The account is authorized to retain its earnings from investments. Only investment income
from the principle of the account may be spent. Expenditures are subject to legislative
appropriation and must be used exclusively to provide family support and/or employment/day
services to eligible persons with developmental disabilities. The account should not be used
to replace, supplant or reduce existing appropriations.
Statutory references to Washington State University agricultural operations on property at the
Rainier School are repealed. This property is considered "excess" property.

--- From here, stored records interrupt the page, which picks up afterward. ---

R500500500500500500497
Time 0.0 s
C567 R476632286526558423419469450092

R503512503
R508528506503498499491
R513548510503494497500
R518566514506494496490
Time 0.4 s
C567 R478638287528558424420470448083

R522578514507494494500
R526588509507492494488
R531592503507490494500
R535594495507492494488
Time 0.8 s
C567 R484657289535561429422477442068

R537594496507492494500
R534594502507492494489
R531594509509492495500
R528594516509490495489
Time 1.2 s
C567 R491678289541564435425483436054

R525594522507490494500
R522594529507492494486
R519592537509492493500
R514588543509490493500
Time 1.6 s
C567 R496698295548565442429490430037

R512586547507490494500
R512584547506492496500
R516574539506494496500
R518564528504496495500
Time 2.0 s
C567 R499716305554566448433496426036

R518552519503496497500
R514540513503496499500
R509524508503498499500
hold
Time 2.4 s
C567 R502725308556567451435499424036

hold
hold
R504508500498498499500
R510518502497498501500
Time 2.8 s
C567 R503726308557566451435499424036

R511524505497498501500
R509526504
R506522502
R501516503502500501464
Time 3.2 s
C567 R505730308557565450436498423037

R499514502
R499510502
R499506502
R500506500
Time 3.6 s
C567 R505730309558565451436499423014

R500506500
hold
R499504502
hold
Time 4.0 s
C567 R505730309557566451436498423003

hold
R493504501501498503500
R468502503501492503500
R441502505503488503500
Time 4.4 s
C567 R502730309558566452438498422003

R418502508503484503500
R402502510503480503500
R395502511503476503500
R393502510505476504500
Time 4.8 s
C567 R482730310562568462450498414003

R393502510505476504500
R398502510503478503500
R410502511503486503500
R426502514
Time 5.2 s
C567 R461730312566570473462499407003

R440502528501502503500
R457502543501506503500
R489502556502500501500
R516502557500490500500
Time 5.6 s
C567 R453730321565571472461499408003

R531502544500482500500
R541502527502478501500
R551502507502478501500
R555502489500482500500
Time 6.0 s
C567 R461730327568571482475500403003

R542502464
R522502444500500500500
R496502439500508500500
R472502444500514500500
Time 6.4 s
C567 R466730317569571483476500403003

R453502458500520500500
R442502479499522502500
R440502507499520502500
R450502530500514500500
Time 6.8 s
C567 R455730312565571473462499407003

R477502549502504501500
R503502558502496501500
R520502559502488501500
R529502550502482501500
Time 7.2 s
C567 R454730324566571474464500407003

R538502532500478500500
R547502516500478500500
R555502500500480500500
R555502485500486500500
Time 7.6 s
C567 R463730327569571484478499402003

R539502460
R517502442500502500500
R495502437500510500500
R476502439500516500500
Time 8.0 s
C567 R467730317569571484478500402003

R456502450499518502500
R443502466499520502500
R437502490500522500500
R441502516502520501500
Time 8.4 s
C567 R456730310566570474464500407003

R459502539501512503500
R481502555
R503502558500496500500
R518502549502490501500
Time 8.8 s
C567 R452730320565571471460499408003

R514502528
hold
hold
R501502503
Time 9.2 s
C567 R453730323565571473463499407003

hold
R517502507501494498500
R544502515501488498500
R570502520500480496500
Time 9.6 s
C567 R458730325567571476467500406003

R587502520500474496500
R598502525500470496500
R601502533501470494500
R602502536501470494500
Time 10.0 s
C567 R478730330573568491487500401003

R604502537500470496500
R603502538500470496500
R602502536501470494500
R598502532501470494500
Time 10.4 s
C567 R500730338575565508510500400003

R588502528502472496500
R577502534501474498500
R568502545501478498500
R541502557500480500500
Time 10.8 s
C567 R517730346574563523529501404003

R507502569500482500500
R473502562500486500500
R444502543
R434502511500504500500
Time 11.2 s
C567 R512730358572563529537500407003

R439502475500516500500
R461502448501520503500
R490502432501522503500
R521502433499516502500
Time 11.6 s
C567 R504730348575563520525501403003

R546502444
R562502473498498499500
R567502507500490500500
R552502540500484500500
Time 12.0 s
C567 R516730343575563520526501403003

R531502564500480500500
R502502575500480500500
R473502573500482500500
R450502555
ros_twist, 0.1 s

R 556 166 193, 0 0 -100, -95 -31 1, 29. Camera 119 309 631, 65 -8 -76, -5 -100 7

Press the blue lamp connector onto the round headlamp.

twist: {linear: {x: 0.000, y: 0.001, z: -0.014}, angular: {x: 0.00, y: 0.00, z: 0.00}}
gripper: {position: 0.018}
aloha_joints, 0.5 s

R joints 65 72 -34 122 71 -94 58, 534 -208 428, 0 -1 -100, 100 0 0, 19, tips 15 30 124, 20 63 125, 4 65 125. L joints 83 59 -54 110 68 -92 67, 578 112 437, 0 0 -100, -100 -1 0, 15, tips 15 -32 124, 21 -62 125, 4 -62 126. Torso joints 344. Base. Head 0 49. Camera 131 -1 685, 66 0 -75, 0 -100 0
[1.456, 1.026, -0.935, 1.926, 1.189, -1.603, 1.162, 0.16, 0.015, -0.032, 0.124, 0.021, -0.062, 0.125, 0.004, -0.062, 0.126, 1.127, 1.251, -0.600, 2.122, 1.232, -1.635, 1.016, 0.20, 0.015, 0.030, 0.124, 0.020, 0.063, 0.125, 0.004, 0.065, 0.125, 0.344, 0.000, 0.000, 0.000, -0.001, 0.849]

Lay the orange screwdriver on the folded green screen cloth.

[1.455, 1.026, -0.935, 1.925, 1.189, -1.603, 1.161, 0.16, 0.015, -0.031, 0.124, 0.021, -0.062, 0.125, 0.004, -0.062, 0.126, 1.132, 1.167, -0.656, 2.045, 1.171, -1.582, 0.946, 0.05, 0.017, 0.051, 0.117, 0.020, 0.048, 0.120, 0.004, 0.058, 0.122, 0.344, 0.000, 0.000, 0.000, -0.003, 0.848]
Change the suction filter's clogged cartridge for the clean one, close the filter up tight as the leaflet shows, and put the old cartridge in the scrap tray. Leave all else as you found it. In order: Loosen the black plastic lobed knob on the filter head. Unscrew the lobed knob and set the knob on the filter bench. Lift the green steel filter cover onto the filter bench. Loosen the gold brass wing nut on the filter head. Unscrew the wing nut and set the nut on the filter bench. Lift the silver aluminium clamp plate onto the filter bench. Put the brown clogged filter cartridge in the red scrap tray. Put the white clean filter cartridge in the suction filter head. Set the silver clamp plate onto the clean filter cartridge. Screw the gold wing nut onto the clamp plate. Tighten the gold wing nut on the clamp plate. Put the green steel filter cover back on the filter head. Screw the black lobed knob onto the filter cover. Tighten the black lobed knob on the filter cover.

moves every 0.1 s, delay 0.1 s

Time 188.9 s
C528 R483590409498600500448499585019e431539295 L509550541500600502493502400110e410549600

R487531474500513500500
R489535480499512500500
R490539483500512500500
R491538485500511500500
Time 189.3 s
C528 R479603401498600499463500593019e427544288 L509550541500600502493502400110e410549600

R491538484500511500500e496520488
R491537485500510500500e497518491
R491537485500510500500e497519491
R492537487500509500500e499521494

By June 30, 2006, the Department of Social and Health Services (DSHS) must report on its
efforts and strategies to provide income to the account from activities on or lease of excess
property identified in the JLARC study.
Amended Bill Compared to Substitute Bill:
The bill as amended does not allow for the sale of excess property. In addition to property at
Rainier School and Lakeland Village, excess property includes property identified in the 2002
JLARC capital study at the Yakima Valley School. A reporting requirement is added that
directs the DSHS to report to the Legislature on efforts and strategies to provide income to
the account by June 30, 2006. In addition, the bill as amended changes the definition of
eligible service recipients.
Appropriation: None.
Fiscal Note: Available.
Effective Date of Amended Bill: The bill contains an emergency clause and takes effect immediately, except section 3, relating to accounts which may retain account earnings, which takes effect July 1, 2005, and section 4, relating to accounts which may retain account earnings, which takes effect July 1, 2006.
Testimony For: Substitute Senate Bill 5702 maximizes the use of an unused resource to fund needed services for Washington State's developmentally disabled community by allowing for the sale of property in addition to leasing and selling timber on the Rainier School property. Currently 8,000 families with developmentally disabled members are waiting for support services. This bill limits services available to family support and day and employment services.
Testimony Against: None.
Persons Testifying: Sue Elliot, Advocates for the Rights of Citizens with Developmental Disabilities of Washington; and Ed Holen, Developmental Disabilities Council.